Minimum-Norm Interpolation Under Covariate Shift
Neil Mallinar, Austin Zane, Spencer Frei, Bin Yu
TL;DR
This work develops the first finite-sample, instance-wise excess-risk bounds for the minimum-norm interpolator under covariate shift in high-dimensional linear regression, focusing on sources that satisfy benign overfitting and assuming commuting source and target covariances. It decomposes risk into bias and variance components and introduces a taxonomy of covariate shifts— Beneficial and Malignant—driven by eigenvalue ratios and the degree of overparameterization, including mild and severe regimes. The main theoretical results are complemented by synthetic and real-data experiments (e.g., CIFAR-10/10C and neural networks) that validate the shift taxonomy and show that overparameterization can improve out-of-distribution robustness under certain shifts. The findings illuminate when and how interpolation can remain robust under distribution shifts and open directions to extend the theory beyond simultaneous diagonalizability and into nonlinear models, with practical implications for transfer learning in noisy, high-dimensional settings.
Abstract
Transfer learning is a critical part of real-world machine learning deployments and has been extensively studied in experimental works with overparameterized neural networks. However, even in the simplest setting of linear regression a notable gap still exists in the theoretical understanding of transfer learning.
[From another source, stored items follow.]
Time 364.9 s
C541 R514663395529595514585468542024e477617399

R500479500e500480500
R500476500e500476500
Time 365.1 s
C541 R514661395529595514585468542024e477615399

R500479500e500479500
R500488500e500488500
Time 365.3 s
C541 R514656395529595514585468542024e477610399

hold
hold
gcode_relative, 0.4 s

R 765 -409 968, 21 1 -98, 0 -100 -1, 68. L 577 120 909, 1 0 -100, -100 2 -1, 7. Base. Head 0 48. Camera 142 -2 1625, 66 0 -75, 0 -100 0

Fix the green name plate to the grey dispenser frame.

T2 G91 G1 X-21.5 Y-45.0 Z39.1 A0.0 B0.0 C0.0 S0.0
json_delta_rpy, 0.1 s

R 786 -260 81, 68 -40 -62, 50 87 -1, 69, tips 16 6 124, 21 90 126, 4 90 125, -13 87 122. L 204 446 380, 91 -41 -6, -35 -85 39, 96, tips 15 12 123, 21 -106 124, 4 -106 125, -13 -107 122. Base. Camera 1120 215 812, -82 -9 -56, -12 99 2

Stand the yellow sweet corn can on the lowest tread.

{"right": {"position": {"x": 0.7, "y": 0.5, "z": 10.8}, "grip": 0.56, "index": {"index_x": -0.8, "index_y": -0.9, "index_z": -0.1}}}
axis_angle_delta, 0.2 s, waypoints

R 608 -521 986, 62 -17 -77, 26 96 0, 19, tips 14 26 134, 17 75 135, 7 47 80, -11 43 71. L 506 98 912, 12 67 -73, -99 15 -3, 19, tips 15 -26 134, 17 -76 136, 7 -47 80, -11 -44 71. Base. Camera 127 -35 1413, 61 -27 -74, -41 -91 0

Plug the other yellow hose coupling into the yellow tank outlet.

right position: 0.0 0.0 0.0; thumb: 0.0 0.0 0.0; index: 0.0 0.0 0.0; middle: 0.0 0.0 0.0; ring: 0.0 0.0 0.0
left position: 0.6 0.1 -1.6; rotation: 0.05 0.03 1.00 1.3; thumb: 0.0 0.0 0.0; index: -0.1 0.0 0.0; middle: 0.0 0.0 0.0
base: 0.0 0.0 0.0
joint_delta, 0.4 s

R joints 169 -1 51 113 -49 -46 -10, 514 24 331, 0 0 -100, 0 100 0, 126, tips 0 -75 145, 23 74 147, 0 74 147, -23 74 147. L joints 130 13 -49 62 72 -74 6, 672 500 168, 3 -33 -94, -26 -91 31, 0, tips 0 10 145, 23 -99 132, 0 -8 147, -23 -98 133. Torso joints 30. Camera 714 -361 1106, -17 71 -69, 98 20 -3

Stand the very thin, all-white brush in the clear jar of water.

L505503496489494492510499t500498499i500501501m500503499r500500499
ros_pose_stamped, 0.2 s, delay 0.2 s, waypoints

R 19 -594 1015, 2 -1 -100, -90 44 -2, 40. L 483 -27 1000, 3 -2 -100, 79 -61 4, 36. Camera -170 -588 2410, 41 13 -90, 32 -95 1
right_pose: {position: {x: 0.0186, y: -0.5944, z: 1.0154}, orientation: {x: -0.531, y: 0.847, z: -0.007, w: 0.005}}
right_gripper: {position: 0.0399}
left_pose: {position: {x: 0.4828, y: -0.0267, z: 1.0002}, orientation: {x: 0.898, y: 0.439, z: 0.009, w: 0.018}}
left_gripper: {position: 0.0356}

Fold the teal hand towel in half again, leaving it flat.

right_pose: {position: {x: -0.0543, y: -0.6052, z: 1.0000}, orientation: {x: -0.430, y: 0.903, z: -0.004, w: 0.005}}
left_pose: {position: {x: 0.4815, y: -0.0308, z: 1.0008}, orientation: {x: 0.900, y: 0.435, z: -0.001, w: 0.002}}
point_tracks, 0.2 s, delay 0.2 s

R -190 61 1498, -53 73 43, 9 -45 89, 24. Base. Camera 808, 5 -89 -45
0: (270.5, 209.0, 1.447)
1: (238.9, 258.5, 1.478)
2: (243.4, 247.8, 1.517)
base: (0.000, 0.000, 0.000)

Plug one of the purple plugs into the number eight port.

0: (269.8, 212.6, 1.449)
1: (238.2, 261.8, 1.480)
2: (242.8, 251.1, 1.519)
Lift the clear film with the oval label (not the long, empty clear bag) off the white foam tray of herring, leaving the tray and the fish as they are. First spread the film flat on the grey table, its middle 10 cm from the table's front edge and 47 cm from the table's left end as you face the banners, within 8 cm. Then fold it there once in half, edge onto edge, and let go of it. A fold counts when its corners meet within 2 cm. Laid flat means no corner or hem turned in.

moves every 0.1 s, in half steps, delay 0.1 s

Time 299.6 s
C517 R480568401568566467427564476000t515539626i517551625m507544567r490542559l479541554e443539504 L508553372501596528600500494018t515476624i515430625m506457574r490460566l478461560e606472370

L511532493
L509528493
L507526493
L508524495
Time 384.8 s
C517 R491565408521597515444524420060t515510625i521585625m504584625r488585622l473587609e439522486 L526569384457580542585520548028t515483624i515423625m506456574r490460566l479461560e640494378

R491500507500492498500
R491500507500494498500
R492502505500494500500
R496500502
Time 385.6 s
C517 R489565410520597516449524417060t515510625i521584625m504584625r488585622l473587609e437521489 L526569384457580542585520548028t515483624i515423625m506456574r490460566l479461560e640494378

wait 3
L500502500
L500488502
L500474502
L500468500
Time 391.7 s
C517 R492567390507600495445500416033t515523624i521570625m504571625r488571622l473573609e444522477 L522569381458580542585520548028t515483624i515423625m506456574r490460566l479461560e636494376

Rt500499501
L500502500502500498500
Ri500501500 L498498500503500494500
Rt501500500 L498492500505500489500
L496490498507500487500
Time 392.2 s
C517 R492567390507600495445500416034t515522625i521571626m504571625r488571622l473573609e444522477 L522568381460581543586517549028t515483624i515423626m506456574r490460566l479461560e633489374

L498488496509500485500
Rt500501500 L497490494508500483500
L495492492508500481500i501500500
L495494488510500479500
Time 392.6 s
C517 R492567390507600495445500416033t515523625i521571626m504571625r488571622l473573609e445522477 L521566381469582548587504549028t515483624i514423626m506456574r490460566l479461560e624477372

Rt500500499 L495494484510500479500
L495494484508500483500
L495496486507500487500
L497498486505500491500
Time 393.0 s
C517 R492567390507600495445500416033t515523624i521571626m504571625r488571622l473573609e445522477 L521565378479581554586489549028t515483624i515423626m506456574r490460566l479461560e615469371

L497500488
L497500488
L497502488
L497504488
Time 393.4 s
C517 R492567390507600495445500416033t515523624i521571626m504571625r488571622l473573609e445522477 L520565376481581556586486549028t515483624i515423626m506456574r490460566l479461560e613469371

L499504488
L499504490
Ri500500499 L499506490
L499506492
In-distribution research on high-dimensional linear regression has led to the identification of a phenomenon known as \textit{benign overfitting}, in which linear interpolators overfit to noisy training labels and yet still generalize well. This behavior occurs under specific conditions on the source covariance matrix and input data dimension. Therefore, it is natural to wonder how such high-dimensional linear models behave under transfer learning. We prove the first non-asymptotic excess risk bounds for benignly-overfit linear interpolators in the transfer learning setting. From our analysis, we propose a taxonomy of \textit{beneficial} and \textit{malignant} covariate shifts based on the degree of overparameterization. We follow our analysis with empirical studies that show these beneficial and malignant covariate shifts for linear interpolators on real image data, and for fully-connected neural networks in settings where the input data dimension is larger than the training sample size.